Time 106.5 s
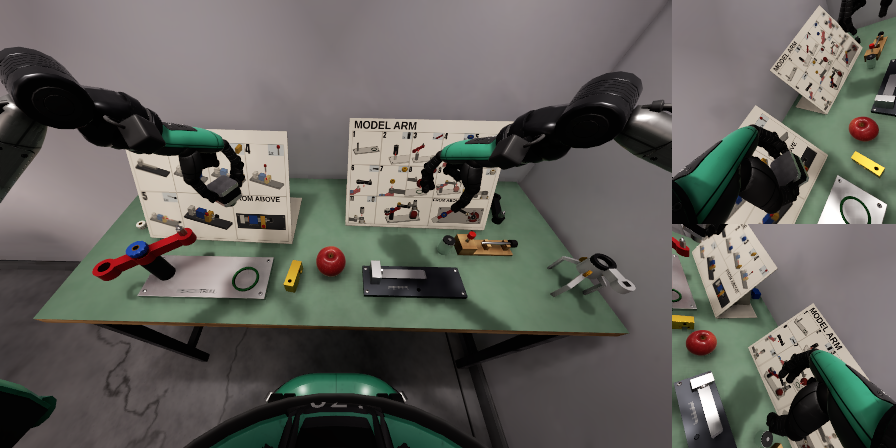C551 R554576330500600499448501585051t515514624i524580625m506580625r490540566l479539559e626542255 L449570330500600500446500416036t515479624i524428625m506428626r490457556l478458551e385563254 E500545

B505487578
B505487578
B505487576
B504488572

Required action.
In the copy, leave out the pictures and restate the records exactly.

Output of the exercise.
Time 106.5 s
C551 R554576330500600499448501585051t515514624i524580625m506580625r490540566l479539559e626542255 L449570330500600500446500416036t515479624i524428625m506428626r490457556l478458551e385563254 E500545

B505487578
B505487578
B505487576
B504488572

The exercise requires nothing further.